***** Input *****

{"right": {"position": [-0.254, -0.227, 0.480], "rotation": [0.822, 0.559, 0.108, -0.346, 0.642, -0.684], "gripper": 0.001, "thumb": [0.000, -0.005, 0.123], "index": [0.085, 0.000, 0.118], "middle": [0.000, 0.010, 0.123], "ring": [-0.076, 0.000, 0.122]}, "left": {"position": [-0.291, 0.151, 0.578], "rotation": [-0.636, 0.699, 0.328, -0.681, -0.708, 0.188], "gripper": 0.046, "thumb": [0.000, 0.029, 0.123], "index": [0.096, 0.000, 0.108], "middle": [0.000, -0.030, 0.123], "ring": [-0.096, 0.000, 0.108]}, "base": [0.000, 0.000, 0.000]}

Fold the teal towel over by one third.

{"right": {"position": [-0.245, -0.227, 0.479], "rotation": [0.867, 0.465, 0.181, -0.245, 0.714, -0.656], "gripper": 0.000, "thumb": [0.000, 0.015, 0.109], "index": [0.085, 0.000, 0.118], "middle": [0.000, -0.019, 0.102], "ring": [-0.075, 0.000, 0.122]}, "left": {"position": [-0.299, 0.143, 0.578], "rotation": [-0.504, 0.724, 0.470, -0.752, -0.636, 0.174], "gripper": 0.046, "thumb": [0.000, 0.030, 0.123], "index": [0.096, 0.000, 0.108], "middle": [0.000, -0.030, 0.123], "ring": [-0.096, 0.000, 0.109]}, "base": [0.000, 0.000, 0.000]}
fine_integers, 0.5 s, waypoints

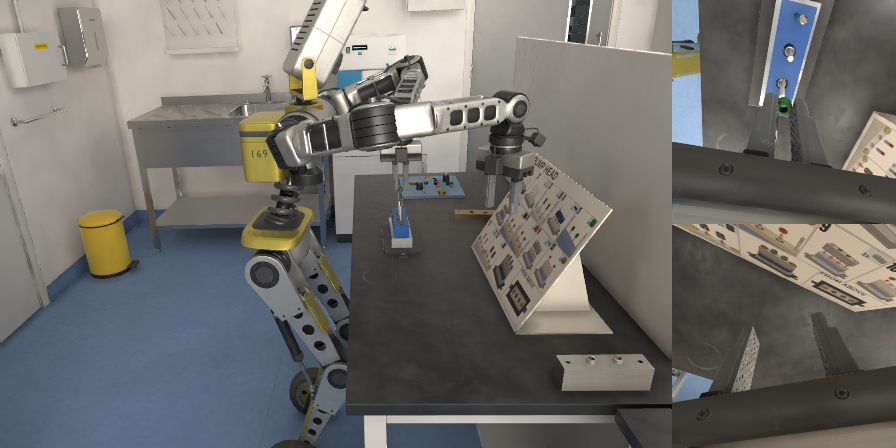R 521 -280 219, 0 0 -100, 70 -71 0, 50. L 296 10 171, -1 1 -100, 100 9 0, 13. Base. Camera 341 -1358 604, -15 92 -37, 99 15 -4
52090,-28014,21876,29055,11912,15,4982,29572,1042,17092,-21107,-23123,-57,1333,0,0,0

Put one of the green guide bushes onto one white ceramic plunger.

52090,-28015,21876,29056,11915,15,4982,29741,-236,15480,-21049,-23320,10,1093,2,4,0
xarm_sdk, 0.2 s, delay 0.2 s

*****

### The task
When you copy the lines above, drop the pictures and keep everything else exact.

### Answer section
{"right": {"position": [-0.254, -0.227, 0.480], "rotation": [0.822, 0.559, 0.108, -0.346, 0.642, -0.684], "gripper": 0.001, "thumb": [0.000, -0.005, 0.123], "index": [0.085, 0.000, 0.118], "middle": [0.000, 0.010, 0.123], "ring": [-0.076, 0.000, 0.122]}, "left": {"position": [-0.291, 0.151, 0.578], "rotation": [-0.636, 0.699, 0.328, -0.681, -0.708, 0.188], "gripper": 0.046, "thumb": [0.000, 0.029, 0.123], "index": [0.096, 0.000, 0.108], "middle": [0.000, -0.030, 0.123], "ring": [-0.096, 0.000, 0.108]}, "base": [0.000, 0.000, 0.000]}

Fold the teal towel over by one third.

{"right": {"position": [-0.245, -0.227, 0.479], "rotation": [0.867, 0.465, 0.181, -0.245, 0.714, -0.656], "gripper": 0.000, "thumb": [0.000, 0.015, 0.109], "index": [0.085, 0.000, 0.118], "middle": [0.000, -0.019, 0.102], "ring": [-0.075, 0.000, 0.122]}, "left": {"position": [-0.299, 0.143, 0.578], "rotation": [-0.504, 0.724, 0.470, -0.752, -0.636, 0.174], "gripper": 0.046, "thumb": [0.000, 0.030, 0.123], "index": [0.096, 0.000, 0.108], "middle": [0.000, -0.030, 0.123], "ring": [-0.096, 0.000, 0.109]}, "base": [0.000, 0.000, 0.000]}
fine_integers, 0.5 s, waypoints

R 521 -280 219, 0 0 -100, 70 -71 0, 50. L 296 10 171, -1 1 -100, 100 9 0, 13. Base. Camera 341 -1358 604, -15 92 -37, 99 15 -4
52090,-28014,21876,29055,11912,15,4982,29572,1042,17092,-21107,-23123,-57,1333,0,0,0

Put one of the green guide bushes onto one white ceramic plunger.

52090,-28015,21876,29056,11915,15,4982,29741,-236,15480,-21049,-23320,10,1093,2,4,0
xarm_sdk, 0.2 s, delay 0.2 s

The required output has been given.